A luta se inicia, o tailox esquiva das garras cortantes do dragão, enquanto que o aesir se esquiva de seu bafo de fogo. Eles são atingidos múltiplas vezes, mas sempre que acertam o dragão, este se regenera instantaneamente. A batalha dura uma eternidade, pelo menos é o que parece, mas quando ambos se encontram nas suas últimas forças, eles percebem algo: o dragão não deixa pegadas no chão e não possui sombra.
- É uma ilusão! - ambos dizem ao mesmo tempo, dissipando a magia ao perceberem sua natureza.
Eles então olham um para o outro e percebem o que aconteceu. Eles não estavam lutando contra um dragão, mas contra si mesmos. As chamas que queimavam o aesir, pertenciam ao aprendiz de feiticeiro; e as garras afiadas que cortavam o tailox, pertenciam ao machado do guerreiro.

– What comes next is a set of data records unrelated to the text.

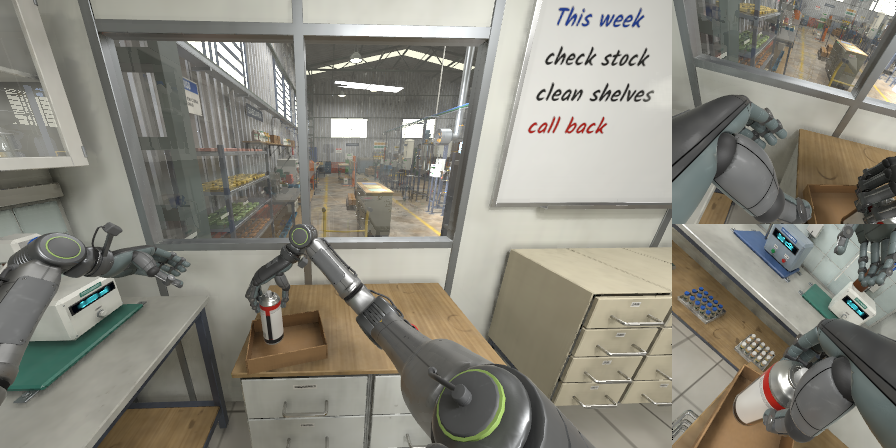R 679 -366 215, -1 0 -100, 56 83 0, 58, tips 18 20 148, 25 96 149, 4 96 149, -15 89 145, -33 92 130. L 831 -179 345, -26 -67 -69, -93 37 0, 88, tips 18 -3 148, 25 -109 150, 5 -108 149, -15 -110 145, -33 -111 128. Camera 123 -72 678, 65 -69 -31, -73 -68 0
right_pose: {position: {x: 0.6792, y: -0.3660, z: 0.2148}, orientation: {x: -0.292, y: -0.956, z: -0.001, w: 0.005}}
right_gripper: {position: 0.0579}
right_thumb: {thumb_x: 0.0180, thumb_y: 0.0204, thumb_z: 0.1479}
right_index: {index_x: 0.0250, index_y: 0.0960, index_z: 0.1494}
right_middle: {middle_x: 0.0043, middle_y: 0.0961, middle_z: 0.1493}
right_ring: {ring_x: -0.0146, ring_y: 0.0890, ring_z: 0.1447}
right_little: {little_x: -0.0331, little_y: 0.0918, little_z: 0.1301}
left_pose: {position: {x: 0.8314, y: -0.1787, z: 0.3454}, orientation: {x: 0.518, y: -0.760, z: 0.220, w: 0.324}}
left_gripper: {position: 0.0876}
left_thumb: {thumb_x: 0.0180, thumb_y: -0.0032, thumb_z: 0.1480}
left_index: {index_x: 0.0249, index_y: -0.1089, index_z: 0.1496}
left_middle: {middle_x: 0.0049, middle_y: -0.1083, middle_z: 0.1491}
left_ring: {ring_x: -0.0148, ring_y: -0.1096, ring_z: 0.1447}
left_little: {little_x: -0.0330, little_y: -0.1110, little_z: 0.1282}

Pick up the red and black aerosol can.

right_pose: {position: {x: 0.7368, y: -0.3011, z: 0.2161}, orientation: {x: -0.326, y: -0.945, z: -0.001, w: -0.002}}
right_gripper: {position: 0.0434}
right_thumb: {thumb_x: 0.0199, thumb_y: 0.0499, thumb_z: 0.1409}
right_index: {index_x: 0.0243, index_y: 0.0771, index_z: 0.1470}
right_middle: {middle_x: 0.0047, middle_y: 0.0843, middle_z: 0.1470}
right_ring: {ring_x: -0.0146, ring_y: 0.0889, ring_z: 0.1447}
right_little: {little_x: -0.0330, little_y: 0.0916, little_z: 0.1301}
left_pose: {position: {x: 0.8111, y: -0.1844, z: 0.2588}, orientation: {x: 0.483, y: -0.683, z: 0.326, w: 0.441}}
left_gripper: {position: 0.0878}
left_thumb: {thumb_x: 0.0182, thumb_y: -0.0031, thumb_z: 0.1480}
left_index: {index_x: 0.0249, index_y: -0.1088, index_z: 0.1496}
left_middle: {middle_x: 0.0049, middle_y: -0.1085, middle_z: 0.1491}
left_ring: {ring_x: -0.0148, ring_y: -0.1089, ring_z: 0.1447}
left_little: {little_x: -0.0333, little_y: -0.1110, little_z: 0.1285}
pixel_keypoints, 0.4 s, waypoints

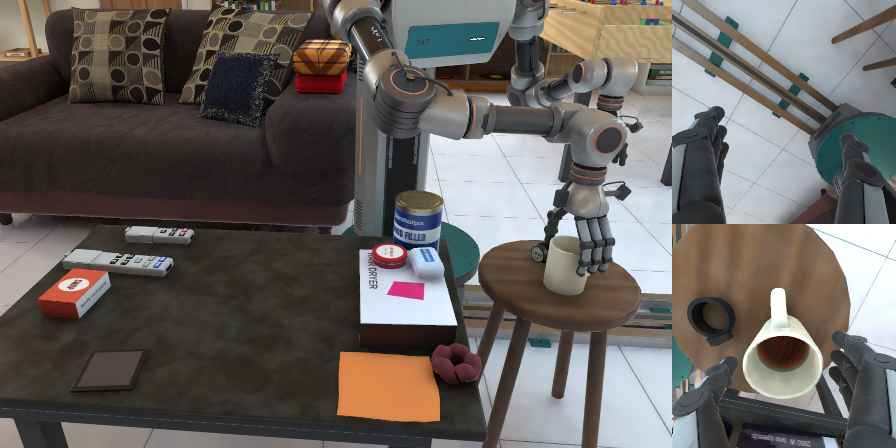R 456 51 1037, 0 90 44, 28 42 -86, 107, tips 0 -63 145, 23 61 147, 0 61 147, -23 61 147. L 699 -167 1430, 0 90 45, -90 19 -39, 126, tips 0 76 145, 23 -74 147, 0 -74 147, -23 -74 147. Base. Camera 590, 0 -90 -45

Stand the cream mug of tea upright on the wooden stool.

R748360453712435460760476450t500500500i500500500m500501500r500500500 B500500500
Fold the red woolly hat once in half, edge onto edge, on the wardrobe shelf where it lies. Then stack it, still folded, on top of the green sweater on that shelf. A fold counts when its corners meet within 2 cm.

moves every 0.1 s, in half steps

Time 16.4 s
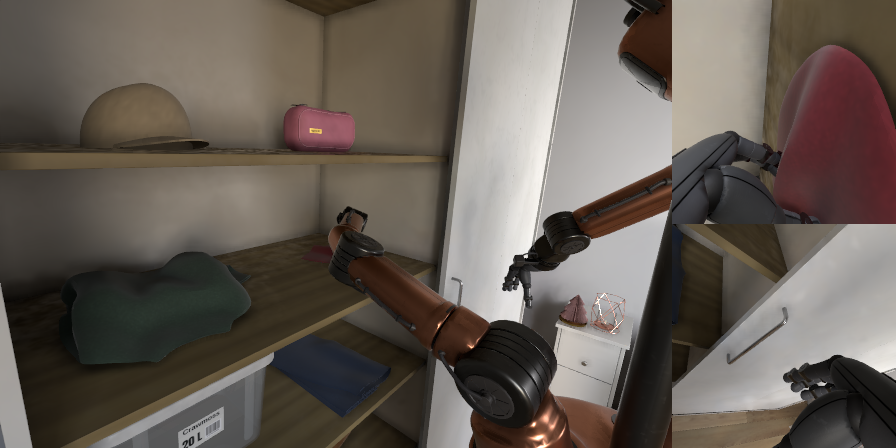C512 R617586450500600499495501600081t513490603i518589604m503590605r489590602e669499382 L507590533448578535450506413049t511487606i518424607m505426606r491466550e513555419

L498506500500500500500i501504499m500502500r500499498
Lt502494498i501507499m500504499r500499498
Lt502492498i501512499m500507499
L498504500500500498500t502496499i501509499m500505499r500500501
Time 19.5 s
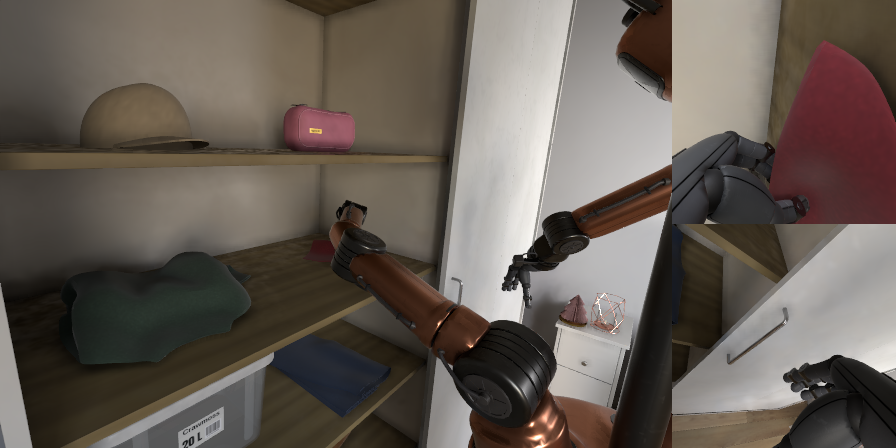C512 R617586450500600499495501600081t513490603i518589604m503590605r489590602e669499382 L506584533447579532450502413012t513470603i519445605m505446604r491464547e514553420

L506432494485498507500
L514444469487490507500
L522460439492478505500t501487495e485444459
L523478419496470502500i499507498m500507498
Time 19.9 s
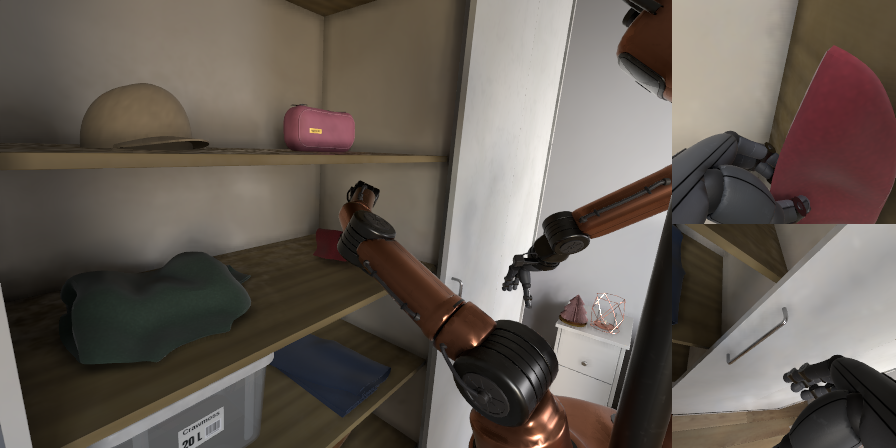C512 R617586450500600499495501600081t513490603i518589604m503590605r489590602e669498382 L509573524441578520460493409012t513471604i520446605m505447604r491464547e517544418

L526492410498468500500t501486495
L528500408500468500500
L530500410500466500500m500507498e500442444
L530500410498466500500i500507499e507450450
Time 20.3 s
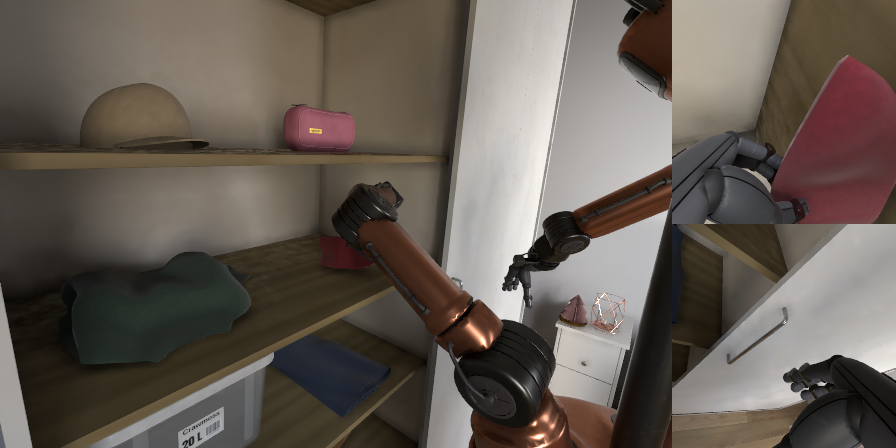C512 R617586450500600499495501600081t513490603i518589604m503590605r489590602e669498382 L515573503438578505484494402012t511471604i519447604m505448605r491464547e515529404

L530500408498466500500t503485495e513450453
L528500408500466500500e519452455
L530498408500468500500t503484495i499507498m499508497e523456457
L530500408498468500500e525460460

- Isso é ruim, os outros dois devem ter sido hipnotizados também! - exclama o tailox.
- Temos que achá-los - diz o aesir.
- Não! - gritos desesperados vem da floresta - Não é verdade! Isso é impossível!
Após uma rápida troca de olhares, o aesir e o tailox correm na direção dos gritos e encontram a elfa e o levent, mas eles não estão lutando entre si, como eles esperavam, mas agredindo a si mesmos.
- O que diabos está acontecendo com ele? - pergunta o aesir.
- Eu não sei, mas precisamos ajudá-los! - o tailox corre na direção do levent.
- Paladino, acalme-se! - diz o tailox.
- Eu não sou digno! - grita o levent, enquanto se autoflagela - Eu não sou digno de me chamar de paladino!
- Isso não é verdade!
- Meu amigos estão mortos por minha causa!
- E nós? Não somos seus amigos?
- O que?
- Nós só saímos vivos daquela maldita torre porque você derrotou aquele demônio. Eu vi a justiça encarnada na sua espada naquele dia.
- Mas… Isso não muda o fato de outros tiveram que dar a vida por mim no passado.
- Não, isso nunca vai mudar. Mas eu sei de uma coisa, eu só estou vivo hoje, porque alguém deu a vida para que você pudesse me salvar. Você não pode trazer seus amigos de volta a vida, paladino, mas você pode garantir que a morte deles não tenha sido em vão.
O levent finalmente para de se debater e sua visão fica mais clara. A ilusão foi dissipada.
- Me desculpe pai! - se debate a elfa - Eu falhei!
- Do que você está falando, druida? - pergunta o aesir.
- Eu falhei com meu pai! Eu abandonei meu povo!
- Você não faria isso - ele diz - Uma mulher que ajudou três estranhos no meio de uma floresta não abandonaria o seu povo!
- Você não me conhece - ela diz - Eu fugi das minhas responsabilidades... Eu decepcionei meu pai…
- Tudo bem, nós cometemos erros - diz o aesir - Mas não são nossas quedas que nos definem, mas se decidirmos nos levantar ou ficar no chão.
- É fácil pra você dizer isso. Você não sabe como eu me sinto.
- Eu sei sim - admite o aesir - Sei muito bem...
- Como?
- Eu falhei com uma pessoa importante para mim enquanto ela estava em seu pior momento. Eu abandonei ela e o fiz por motivos egoístas.
- Quem?
- Eu… - o aesir diz com dificuldade - Eu vim para Tebryn para não ter que olhar meu pai nos olhos, após a destruição do nosso clã.
- Você não consegue se perdoar, é isso? - pergunta a elfa - Você se culpa pela destruição do seu clã?
- Não, é pior - o aesir diz enquanto lágrimas caem de seus olhos - É meu pai quem eu não consigo perdoar.
Os dois se abraçam e a névoa finalmente se dissipa.
O grupo se levanta e olha o caminho à sua frente. A jornada pela floresta ainda será longa, mas a torre do mago pode ser vista no horizonte. Segredos foram revelados, origens foram descobertas, mas o objetivo do grupo permanece o mesmo: derrotar o segundo feiticeiro e salvar Drakon.